Aquiculture and Wild Fishing


One could be excused for exempting fish from a vegetarian diet on the premise of not supporting factory farming practices – until you realise fish are not exempt from factory farming. Fish farming, or aquiculture, has driven down the price of fish and created just as much, if not more, environmental degradation that factory farming with land animals. Around a third of fish and other seafood consumed globally is farmed. To give an idea of the magnitude of the tens of thousands of fish involved in this highly intensive production, it is estimated that the weight of farmed fish produced exceeds that of the global production of beef. Fish, such as salmon, are farmed in cages or nets in such close proximity it has been likened to putting each 30 inch salmon in a bath pub of water (standard bath pubs are 60 inches long, 32 inches wide).


Wild fish live much better quality of life which means their meat is valued much higher than their farmed counterparts, but their slaughter is just as inhumane. Long lines off the back of fishing boats hook the likes of swordfish and yellowfin tuna, weighing hundreds of kilos, they struggle for hours trying to escape before they are hauled into the boat and struck with pickaxes.

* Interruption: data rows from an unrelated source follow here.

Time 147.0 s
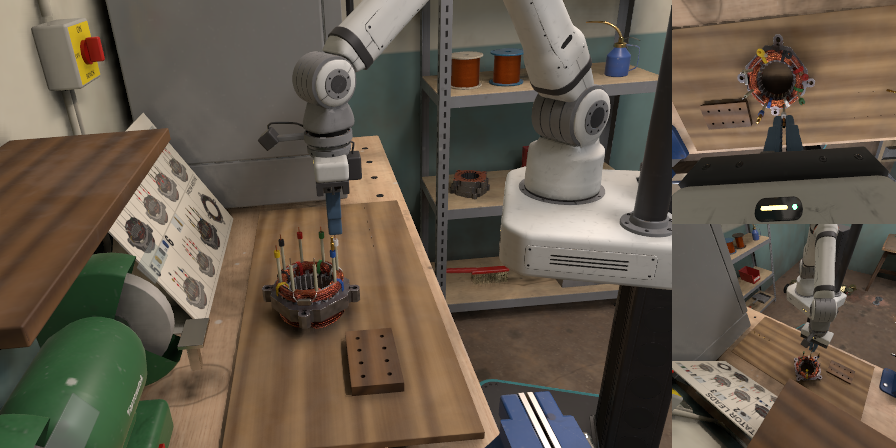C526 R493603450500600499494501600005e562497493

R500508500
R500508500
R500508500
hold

Gill nets, are left drifting into the sea, the top attached to floats, the bottom weighted down. Fish swim in and are caught into the net, they may struggle so violently they injure themselves and bleed to death. Others swim in and, unable to swim out, they remain trapped for days. When the boat returns and hauls the gill net in, fish often suffocate on the deck of the boat.


Finally, ocean trawlers drag along the bottom of the sea. Fish captured in these nets are dragged around for hours, pushed against the wall of the net as shown in the picture above. Their scales may be ground off in this process and if they survive this ordeal, those that live in deep waters may die of decompression, their swim bladders ruptured, their stomachs forced out of their mouths and their eyes bulging out of their sockets. They may be cut up alive on factory ships.

“There is no fundamental difference between man and animals in their ability to feel pleasure and pain, happiness, and misery” – Charles Darwin

Enjoy the ocean, protect the fish from harm.